What is more, the victims’ faces only express part of the challenge. Human life is just one form of life on Earth, which also includes the animal and vegetable kingdoms. The melting glaciers of the Arctic endanger entire ecosystems. It is not only the polar bear that faces extinction, but an entire marine fauna, which now feeds in polluted waters. And our actions will also affect future generations, who have no say in the matter. Is our epitaph going to read: “It’s your problem, you sort it out”?

An ethical approach to climate change, then, presupposes listening to all voices, taking all interests into account and drafting an agreement that is based on principles that everyone can endorse. We are far from this today.

So, how to get out of the impasse we are in?

UNESCO’s mandate is ethical in its very essence. And the Organization has taken a major step in this direction by initiating, at its General Conference in October 2009, a process that could lead to a universal declaration of ethical principles in relation to climate change. This presupposes an international consensus that may appear impossible. But, on other controversial issues, such as bioethics, UNESCO has demonstrated its ability to engender an agreement by consulting all parties.

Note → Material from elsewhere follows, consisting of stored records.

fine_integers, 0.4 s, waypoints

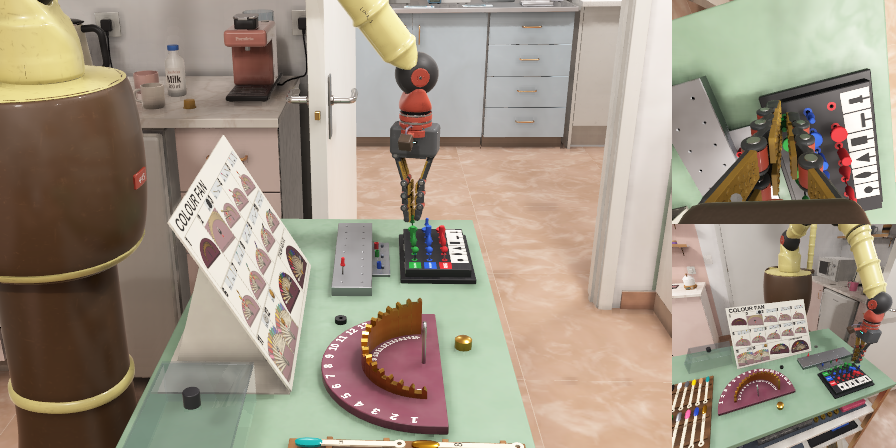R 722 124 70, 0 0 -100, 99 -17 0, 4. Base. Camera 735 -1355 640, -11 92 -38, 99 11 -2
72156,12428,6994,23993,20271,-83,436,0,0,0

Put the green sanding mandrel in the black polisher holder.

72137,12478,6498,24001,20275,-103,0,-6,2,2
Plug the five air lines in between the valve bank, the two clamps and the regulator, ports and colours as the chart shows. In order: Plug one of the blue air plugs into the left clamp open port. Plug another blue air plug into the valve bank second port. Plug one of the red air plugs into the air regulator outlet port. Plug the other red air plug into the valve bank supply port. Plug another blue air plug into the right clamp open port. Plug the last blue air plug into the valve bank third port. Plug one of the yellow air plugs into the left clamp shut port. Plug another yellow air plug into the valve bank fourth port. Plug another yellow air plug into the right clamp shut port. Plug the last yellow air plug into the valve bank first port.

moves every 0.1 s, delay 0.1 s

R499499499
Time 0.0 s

Discussions between States are not the only requirement - the people have to be actively involved, too. And difficult subjects have to be tackled head-on, including the inherently ethical responsibilities that come with knowledge and with the ability to act. Without a recognition of this ethical dimension of climate change, there is a danger that all the technical agreements never implemented, all the endless political compromises, will just be foam on a wave that, gradually, will submerge us all.

Alain Pompidou (France), Chairperson, Bureau of COMEST (The World Commission on the Ethics of Scientific Knowledge and Technology)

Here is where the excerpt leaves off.